Coal’s Breakdown-Price Link
The analysis revealed a strong link between coal plant failures and wholesale electricity price surges. AEMO and industry experts have long warned that these breakdowns are the biggest threat to grid reliability—not renewables, which are variable but predictable.
Coal: The Real “Intermittent” Source
While critics call wind and solar “intermittent,” the report argues that coal is the real issue. Unlike renewables, which can be forecast, coal outages occur without warning. Battery storage and flexible loads are increasingly acting as shock absorbers, filling the gaps left by failing coal stations.
Grid Under Pressure
Dave Copeman of the Queensland Conservation Council stressed how coal’s instability is pushing up power costs.

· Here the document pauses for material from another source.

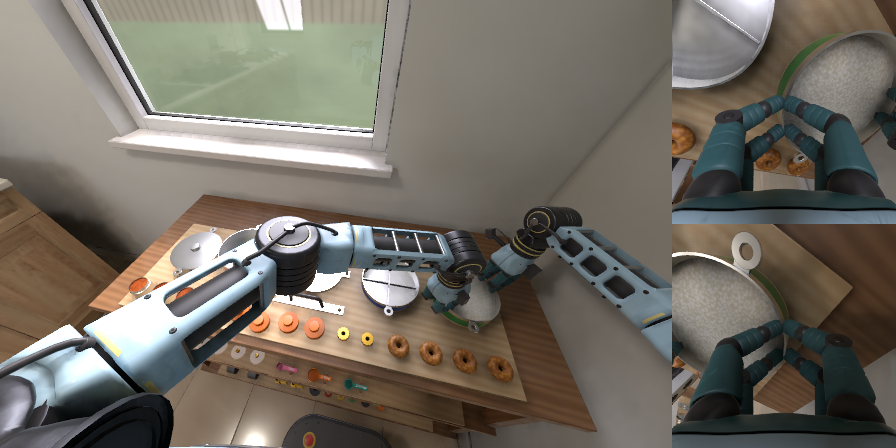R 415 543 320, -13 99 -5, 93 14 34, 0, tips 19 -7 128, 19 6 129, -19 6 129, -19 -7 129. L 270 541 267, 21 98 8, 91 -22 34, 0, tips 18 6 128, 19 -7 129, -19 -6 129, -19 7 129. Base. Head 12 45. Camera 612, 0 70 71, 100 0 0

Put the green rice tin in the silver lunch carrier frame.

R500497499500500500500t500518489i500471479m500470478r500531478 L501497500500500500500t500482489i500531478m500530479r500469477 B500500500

Market concentration allows big energy companies to exploit these breakdowns, legally raising prices when coal plants go offline.
Call for a Renewable Shift
Copeman and other environmental advocates are urging governments to accelerate the switch to renewable energy backed by storage. The federal government’s 82% renewables by 2030 target is a step forward, though it's facing pushback from conservative forces still clinging to coal.
Queensland’s Coal Gamble
Despite mounting evidence, the Queensland LNP government plans to extend the life of its state-owned coal stations. This includes potentially keeping Callide B open—even after an explosion at Callide C. Reliability Watch found Queensland’s coal plants to be the most unreliable, breaking down 78 times this summer alone.
New South Wales Also Hit
In NSW, 35% of the coal fleet was offline in November—leading to the highest wholesale electricity prices on the grid. Coal operators had only forecast 17% of capacity to be down, but the reality more than doubled expectations.

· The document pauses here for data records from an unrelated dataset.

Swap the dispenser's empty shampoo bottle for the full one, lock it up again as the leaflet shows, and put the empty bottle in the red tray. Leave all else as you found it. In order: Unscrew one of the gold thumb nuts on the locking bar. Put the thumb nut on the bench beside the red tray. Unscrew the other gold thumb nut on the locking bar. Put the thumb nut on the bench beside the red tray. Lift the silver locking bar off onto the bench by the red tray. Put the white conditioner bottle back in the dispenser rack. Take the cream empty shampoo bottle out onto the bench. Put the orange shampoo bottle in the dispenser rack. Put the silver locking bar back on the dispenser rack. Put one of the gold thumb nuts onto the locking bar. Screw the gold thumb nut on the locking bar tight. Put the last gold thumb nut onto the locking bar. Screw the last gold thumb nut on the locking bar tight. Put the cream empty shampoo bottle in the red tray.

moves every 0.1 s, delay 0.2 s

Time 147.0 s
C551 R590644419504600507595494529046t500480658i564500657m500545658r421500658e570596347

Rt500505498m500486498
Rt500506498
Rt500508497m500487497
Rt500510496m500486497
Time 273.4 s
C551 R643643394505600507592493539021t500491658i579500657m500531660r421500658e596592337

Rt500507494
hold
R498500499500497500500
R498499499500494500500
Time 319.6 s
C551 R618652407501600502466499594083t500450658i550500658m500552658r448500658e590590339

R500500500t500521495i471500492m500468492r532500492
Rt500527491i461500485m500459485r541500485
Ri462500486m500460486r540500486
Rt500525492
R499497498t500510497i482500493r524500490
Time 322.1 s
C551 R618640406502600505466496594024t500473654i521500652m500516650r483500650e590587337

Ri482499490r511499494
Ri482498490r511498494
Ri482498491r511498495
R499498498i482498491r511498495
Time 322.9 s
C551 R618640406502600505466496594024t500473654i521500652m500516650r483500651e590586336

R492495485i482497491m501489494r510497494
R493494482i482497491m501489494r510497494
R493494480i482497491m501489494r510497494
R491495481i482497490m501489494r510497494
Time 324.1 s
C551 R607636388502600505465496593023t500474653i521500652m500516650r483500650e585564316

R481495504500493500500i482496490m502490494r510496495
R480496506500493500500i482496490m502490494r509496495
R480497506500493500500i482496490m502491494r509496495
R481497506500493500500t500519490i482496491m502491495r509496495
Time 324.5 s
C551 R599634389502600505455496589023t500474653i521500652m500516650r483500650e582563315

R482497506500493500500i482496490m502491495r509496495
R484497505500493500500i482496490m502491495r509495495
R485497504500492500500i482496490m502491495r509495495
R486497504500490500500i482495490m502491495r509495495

Yallourn: A Case Study in Decline
Victoria’s Yallourn station is another example. One of its units failed three times in seven weeks before a scheduled maintenance that ran nearly 20 days over. This trend of coal unreliability is becoming more common as infrastructure ages.
Worsening Every Year
The report states that unplanned breakdowns averaged 0.7 per day across the coal fleet, with 21 coal units offline for over 1,000 hours last summer. In both NSW and Queensland—states most reliant on coal—electricity prices were double or triple when coal availability dipped.
Batteries: More Reliable Than Coal
Battery storage proved more reliable than coal in NSW during November. High renewable energy generation consistently correlated with lower electricity prices. In contrast, coal’s unreliability is increasingly unsustainable.
Ageing Infrastructure and Higher Risks
A supporting report from Baringa found that 60% of coal capacity is over 40 years old, and availability drops from 81% to 65% after that point. During extreme power risk periods, coal availability has been 10–20% lower, particularly in NSW and Queensland.
Extreme Heat, Higher Failures
Unplanned outages during hot months (Nov–March) were identified as major drivers of price spikes and blackout risks. Four of the most extreme price events in recent years were directly linked to coal failures, not renewables.
Batteries Are the Future
Today, batteries have overtaken coal as the grid’s most reliable source of “frequency services”—quick bursts of energy that balance supply and demand in real time. It’s a clear sign that the energy transition is not only necessary, but already underway.